Images from presentation by Dr Cal Cohen of Community Research Initiative New England (www.crine.org)
Rilpivirine (TMC278) is as effective as efavirenz (Sustiva or Stocrin) when used in combination antiretroviral therapy by people starting treatment, pooled results from two studies presented to the Vienna conference show.
The safety and effectiveness of rilpivirine, an experimental non-nucleoside reverse transcriptase inhibitor (NNRTI), made by Tibotec, was compared to that of efavirenz in the ECHO and THRIVE studies. These trials involved 1400 patients starting HIV treatment for the first time.
After 48 weeks of the trial, the proportion of people in each arm with an undetectable viral load was almost identical (84.3% in the rilpivirine arm, 82.3% in the efavirenz arm). This showed that rilpivirine was ‘non-inferior’ to efavirenz.
Patients who took efavirenz were more likely to stop treatment than those taking rilpivirine (6.7 vs 2%). Those taking efavirenz were about three times more likely to report side-effects such as dizziness and vivid dreams.

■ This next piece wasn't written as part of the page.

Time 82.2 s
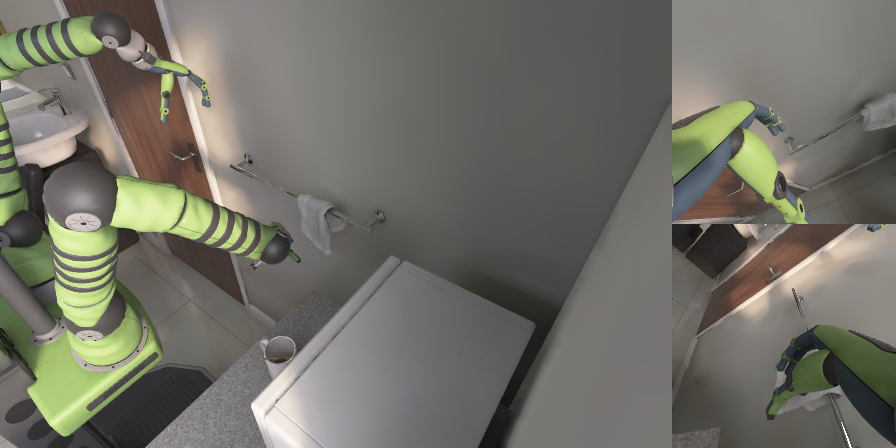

Resistance patterns differed amongst those efavirenz- and rilpivirine-treated patients whose viral load rebounded. Rilpivirine-treated patients tended to develop the E138K mutation that causes resistance to the second-line NNRTI etravirine (Intelence). Half of those who experienced treatment failure on rilpivirine developed resistance to the drug and, of them, 90% were resistant to etravirine too.
It is expected rilpivirine will be submitted for a US licence very soon, and it is likely that it will be combined into a single, once-daily pill with Gilead’s Truvada (tenofovir and FTC).